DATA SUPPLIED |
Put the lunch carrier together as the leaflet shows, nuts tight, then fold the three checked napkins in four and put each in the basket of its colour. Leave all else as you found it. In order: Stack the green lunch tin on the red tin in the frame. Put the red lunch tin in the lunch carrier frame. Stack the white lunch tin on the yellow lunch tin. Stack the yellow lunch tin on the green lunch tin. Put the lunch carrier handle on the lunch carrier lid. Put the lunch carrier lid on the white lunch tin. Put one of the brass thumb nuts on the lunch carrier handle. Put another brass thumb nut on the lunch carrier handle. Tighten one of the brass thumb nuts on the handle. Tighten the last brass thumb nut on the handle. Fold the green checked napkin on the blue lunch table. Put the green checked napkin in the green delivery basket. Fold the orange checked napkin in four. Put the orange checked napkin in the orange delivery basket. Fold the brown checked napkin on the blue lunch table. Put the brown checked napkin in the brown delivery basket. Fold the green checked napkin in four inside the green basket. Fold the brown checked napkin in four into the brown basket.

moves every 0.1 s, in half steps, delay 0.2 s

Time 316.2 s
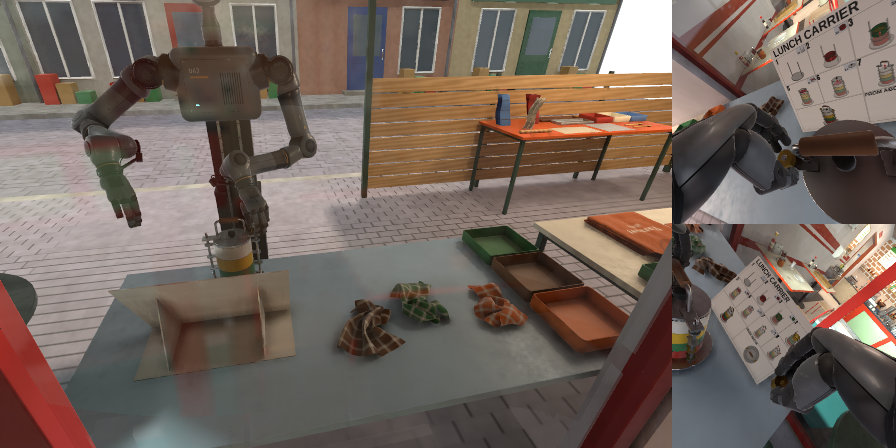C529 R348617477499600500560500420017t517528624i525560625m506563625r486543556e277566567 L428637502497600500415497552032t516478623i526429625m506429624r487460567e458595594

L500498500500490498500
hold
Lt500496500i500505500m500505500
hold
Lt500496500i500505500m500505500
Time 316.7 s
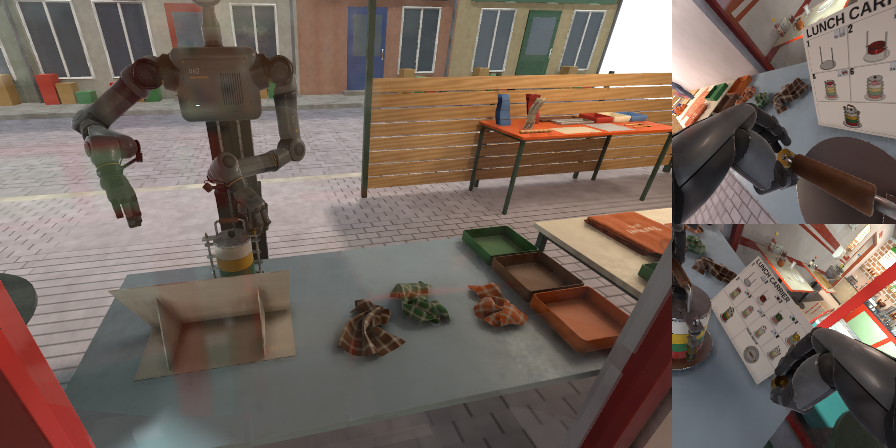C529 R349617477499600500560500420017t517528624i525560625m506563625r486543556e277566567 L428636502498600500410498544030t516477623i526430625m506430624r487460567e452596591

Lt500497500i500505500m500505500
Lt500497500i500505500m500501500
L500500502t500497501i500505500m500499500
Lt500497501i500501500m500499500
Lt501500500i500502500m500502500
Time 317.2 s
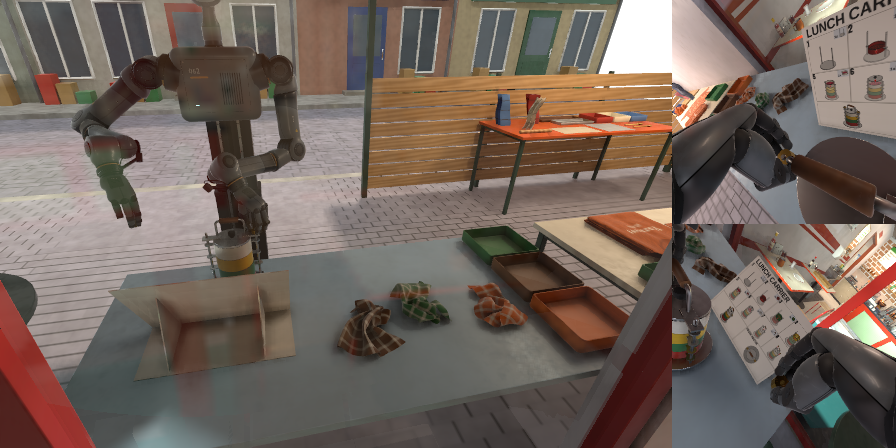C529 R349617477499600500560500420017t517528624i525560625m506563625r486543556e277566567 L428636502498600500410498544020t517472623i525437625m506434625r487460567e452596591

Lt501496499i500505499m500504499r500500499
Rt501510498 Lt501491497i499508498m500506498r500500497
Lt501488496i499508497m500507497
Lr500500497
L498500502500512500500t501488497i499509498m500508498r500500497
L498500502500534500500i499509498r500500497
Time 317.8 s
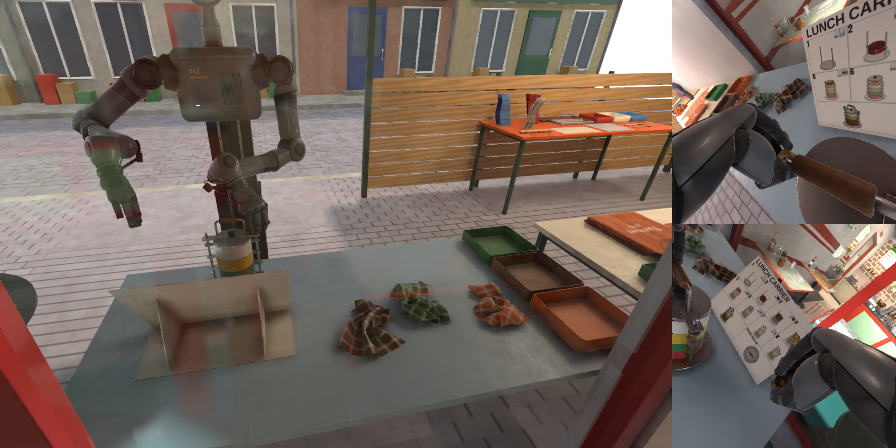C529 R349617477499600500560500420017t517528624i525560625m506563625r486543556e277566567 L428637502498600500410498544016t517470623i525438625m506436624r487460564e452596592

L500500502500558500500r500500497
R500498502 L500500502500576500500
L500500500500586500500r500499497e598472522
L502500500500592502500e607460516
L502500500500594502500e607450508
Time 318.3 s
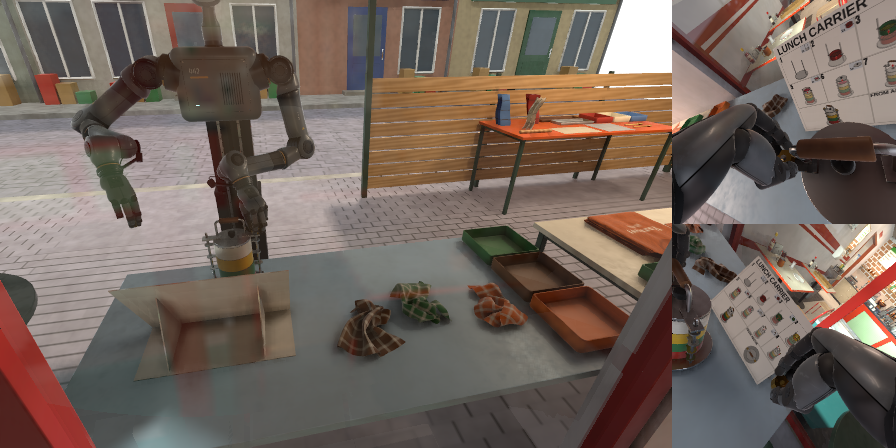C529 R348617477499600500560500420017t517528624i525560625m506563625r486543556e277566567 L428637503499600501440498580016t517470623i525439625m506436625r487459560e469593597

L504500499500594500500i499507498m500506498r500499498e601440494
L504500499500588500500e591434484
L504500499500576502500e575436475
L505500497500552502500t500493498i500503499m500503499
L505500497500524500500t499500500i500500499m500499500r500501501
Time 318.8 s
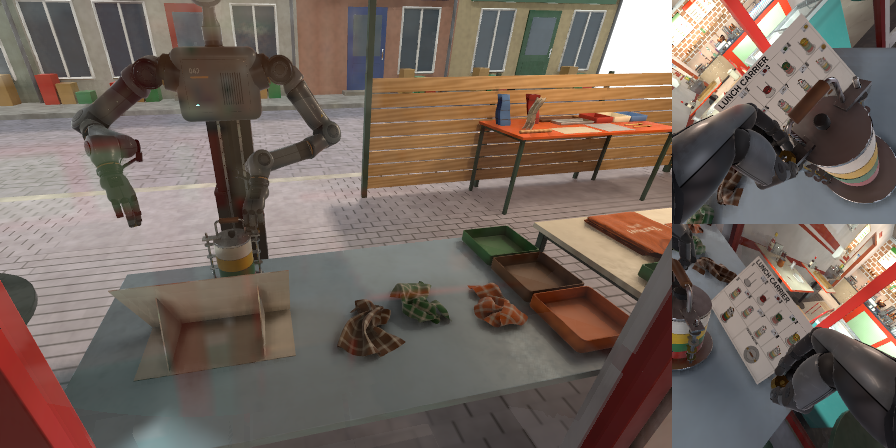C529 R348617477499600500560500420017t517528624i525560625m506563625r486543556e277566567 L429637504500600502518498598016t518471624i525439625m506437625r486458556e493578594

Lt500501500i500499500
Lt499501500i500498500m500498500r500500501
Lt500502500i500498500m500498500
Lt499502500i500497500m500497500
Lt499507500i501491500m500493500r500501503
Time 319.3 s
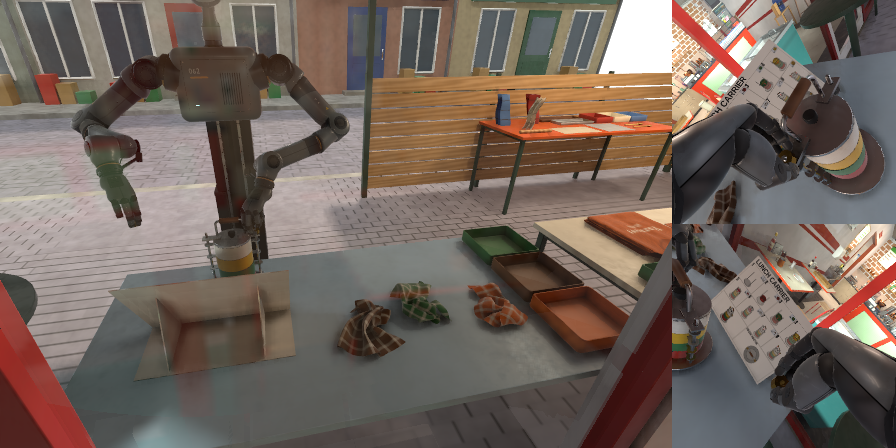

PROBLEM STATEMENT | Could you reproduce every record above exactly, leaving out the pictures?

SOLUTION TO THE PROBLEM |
Put the lunch carrier together as the leaflet shows, nuts tight, then fold the three checked napkins in four and put each in the basket of its colour. Leave all else as you found it. In order: Stack the green lunch tin on the red tin in the frame. Put the red lunch tin in the lunch carrier frame. Stack the white lunch tin on the yellow lunch tin. Stack the yellow lunch tin on the green lunch tin. Put the lunch carrier handle on the lunch carrier lid. Put the lunch carrier lid on the white lunch tin. Put one of the brass thumb nuts on the lunch carrier handle. Put another brass thumb nut on the lunch carrier handle. Tighten one of the brass thumb nuts on the handle. Tighten the last brass thumb nut on the handle. Fold the green checked napkin on the blue lunch table. Put the green checked napkin in the green delivery basket. Fold the orange checked napkin in four. Put the orange checked napkin in the orange delivery basket. Fold the brown checked napkin on the blue lunch table. Put the brown checked napkin in the brown delivery basket. Fold the green checked napkin in four inside the green basket. Fold the brown checked napkin in four into the brown basket.

moves every 0.1 s, in half steps, delay 0.2 s

Time 316.2 s
C529 R348617477499600500560500420017t517528624i525560625m506563625r486543556e277566567 L428637502497600500415497552032t516478623i526429625m506429624r487460567e458595594

L500498500500490498500
hold
Lt500496500i500505500m500505500
hold
Lt500496500i500505500m500505500
Time 316.7 s
C529 R349617477499600500560500420017t517528624i525560625m506563625r486543556e277566567 L428636502498600500410498544030t516477623i526430625m506430624r487460567e452596591

Lt500497500i500505500m500505500
Lt500497500i500505500m500501500
L500500502t500497501i500505500m500499500
Lt500497501i500501500m500499500
Lt501500500i500502500m500502500
Time 317.2 s
C529 R349617477499600500560500420017t517528624i525560625m506563625r486543556e277566567 L428636502498600500410498544020t517472623i525437625m506434625r487460567e452596591

Lt501496499i500505499m500504499r500500499
Rt501510498 Lt501491497i499508498m500506498r500500497
Lt501488496i499508497m500507497
Lr500500497
L498500502500512500500t501488497i499509498m500508498r500500497
L498500502500534500500i499509498r500500497
Time 317.8 s
C529 R349617477499600500560500420017t517528624i525560625m506563625r486543556e277566567 L428637502498600500410498544016t517470623i525438625m506436624r487460564e452596592

L500500502500558500500r500500497
R500498502 L500500502500576500500
L500500500500586500500r500499497e598472522
L502500500500592502500e607460516
L502500500500594502500e607450508
Time 318.3 s
C529 R348617477499600500560500420017t517528624i525560625m506563625r486543556e277566567 L428637503499600501440498580016t517470623i525439625m506436625r487459560e469593597

L504500499500594500500i499507498m500506498r500499498e601440494
L504500499500588500500e591434484
L504500499500576502500e575436475
L505500497500552502500t500493498i500503499m500503499
L505500497500524500500t499500500i500500499m500499500r500501501
Time 318.8 s
C529 R348617477499600500560500420017t517528624i525560625m506563625r486543556e277566567 L429637504500600502518498598016t518471624i525439625m506437625r486458556e493578594

Lt500501500i500499500
Lt499501500i500498500m500498500r500500501
Lt500502500i500498500m500498500
Lt499502500i500497500m500497500
Lt499507500i501491500m500493500r500501503
Time 319.3 s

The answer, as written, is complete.